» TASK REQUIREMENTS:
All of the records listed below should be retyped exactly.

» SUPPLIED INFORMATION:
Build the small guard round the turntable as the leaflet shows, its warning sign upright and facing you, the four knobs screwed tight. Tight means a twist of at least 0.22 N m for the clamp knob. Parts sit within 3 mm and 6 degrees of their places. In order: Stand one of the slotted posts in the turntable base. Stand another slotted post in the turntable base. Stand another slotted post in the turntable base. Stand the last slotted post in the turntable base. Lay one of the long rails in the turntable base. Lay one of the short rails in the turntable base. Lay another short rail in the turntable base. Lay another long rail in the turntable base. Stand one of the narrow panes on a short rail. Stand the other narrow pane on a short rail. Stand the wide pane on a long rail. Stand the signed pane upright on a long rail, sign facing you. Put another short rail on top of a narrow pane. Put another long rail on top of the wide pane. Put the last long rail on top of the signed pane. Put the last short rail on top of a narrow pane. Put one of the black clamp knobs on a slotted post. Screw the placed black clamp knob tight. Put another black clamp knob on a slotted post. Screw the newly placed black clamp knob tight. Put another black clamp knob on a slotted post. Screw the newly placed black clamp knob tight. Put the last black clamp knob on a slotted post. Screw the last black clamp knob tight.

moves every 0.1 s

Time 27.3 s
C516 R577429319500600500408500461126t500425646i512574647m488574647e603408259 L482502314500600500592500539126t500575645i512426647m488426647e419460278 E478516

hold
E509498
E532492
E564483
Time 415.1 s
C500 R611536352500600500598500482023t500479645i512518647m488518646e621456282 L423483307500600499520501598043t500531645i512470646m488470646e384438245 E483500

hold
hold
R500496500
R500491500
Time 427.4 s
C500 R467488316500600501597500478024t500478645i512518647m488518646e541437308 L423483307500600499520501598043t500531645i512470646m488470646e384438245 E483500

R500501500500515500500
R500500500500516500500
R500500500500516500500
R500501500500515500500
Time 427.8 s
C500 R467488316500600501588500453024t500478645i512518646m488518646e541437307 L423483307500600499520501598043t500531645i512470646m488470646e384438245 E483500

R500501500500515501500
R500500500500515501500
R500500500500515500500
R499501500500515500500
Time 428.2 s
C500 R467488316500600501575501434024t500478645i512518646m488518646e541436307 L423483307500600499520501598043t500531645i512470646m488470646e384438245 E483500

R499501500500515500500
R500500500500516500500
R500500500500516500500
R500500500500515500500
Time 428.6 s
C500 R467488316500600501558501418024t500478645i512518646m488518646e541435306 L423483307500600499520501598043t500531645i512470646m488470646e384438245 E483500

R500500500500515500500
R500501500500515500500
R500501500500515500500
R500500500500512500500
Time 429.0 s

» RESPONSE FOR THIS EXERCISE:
Build the small guard round the turntable as the leaflet shows, its warning sign upright and facing you, the four knobs screwed tight. Tight means a twist of at least 0.22 N m for the clamp knob. Parts sit within 3 mm and 6 degrees of their places. In order: Stand one of the slotted posts in the turntable base. Stand another slotted post in the turntable base. Stand another slotted post in the turntable base. Stand the last slotted post in the turntable base. Lay one of the long rails in the turntable base. Lay one of the short rails in the turntable base. Lay another short rail in the turntable base. Lay another long rail in the turntable base. Stand one of the narrow panes on a short rail. Stand the other narrow pane on a short rail. Stand the wide pane on a long rail. Stand the signed pane upright on a long rail, sign facing you. Put another short rail on top of a narrow pane. Put another long rail on top of the wide pane. Put the last long rail on top of the signed pane. Put the last short rail on top of a narrow pane. Put one of the black clamp knobs on a slotted post. Screw the placed black clamp knob tight. Put another black clamp knob on a slotted post. Screw the newly placed black clamp knob tight. Put another black clamp knob on a slotted post. Screw the newly placed black clamp knob tight. Put the last black clamp knob on a slotted post. Screw the last black clamp knob tight.

moves every 0.1 s

Time 27.3 s
C516 R577429319500600500408500461126t500425646i512574647m488574647e603408259 L482502314500600500592500539126t500575645i512426647m488426647e419460278 E478516

hold
E509498
E532492
E564483
Time 415.1 s
C500 R611536352500600500598500482023t500479645i512518647m488518646e621456282 L423483307500600499520501598043t500531645i512470646m488470646e384438245 E483500

hold
hold
R500496500
R500491500
Time 427.4 s
C500 R467488316500600501597500478024t500478645i512518647m488518646e541437308 L423483307500600499520501598043t500531645i512470646m488470646e384438245 E483500

R500501500500515500500
R500500500500516500500
R500500500500516500500
R500501500500515500500
Time 427.8 s
C500 R467488316500600501588500453024t500478645i512518646m488518646e541437307 L423483307500600499520501598043t500531645i512470646m488470646e384438245 E483500

R500501500500515501500
R500500500500515501500
R500500500500515500500
R499501500500515500500
Time 428.2 s
C500 R467488316500600501575501434024t500478645i512518646m488518646e541436307 L423483307500600499520501598043t500531645i512470646m488470646e384438245 E483500

R499501500500515500500
R500500500500516500500
R500500500500516500500
R500500500500515500500
Time 428.6 s
C500 R467488316500600501558501418024t500478645i512518646m488518646e541435306 L423483307500600499520501598043t500531645i512470646m488470646e384438245 E483500

R500500500500515500500
R500501500500515500500
R500501500500515500500
R500500500500512500500
Time 429.0 s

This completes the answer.